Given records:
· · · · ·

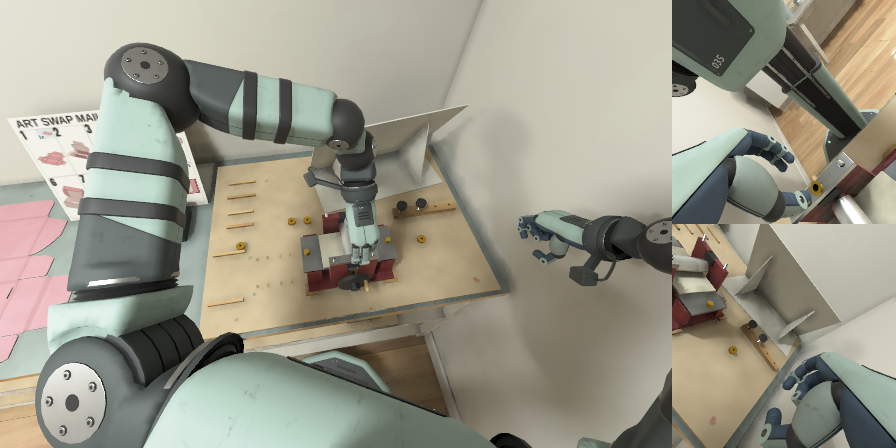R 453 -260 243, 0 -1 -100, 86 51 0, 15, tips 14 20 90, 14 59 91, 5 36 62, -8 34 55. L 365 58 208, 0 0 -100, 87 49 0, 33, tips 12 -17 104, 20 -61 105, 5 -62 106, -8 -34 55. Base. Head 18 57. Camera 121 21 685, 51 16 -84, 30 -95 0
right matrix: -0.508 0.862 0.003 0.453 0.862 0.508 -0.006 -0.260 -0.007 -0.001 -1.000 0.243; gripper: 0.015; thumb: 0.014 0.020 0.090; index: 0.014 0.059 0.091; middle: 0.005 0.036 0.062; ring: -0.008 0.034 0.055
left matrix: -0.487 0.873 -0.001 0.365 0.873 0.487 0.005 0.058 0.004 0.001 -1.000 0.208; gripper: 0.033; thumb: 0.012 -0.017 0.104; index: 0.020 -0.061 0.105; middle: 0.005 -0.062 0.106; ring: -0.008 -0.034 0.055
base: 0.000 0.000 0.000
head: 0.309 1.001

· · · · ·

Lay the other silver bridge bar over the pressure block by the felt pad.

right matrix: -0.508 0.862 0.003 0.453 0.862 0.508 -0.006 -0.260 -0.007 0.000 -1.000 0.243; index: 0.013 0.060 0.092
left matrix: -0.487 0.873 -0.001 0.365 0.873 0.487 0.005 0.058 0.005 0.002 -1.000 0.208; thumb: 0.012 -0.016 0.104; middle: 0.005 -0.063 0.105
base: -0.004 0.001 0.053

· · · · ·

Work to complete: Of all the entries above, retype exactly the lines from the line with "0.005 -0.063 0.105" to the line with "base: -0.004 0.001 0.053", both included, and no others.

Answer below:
left matrix: -0.487 0.873 -0.001 0.365 0.873 0.487 0.005 0.058 0.005 0.002 -1.000 0.208; thumb: 0.012 -0.016 0.104; middle: 0.005 -0.063 0.105
base: -0.004 0.001 0.053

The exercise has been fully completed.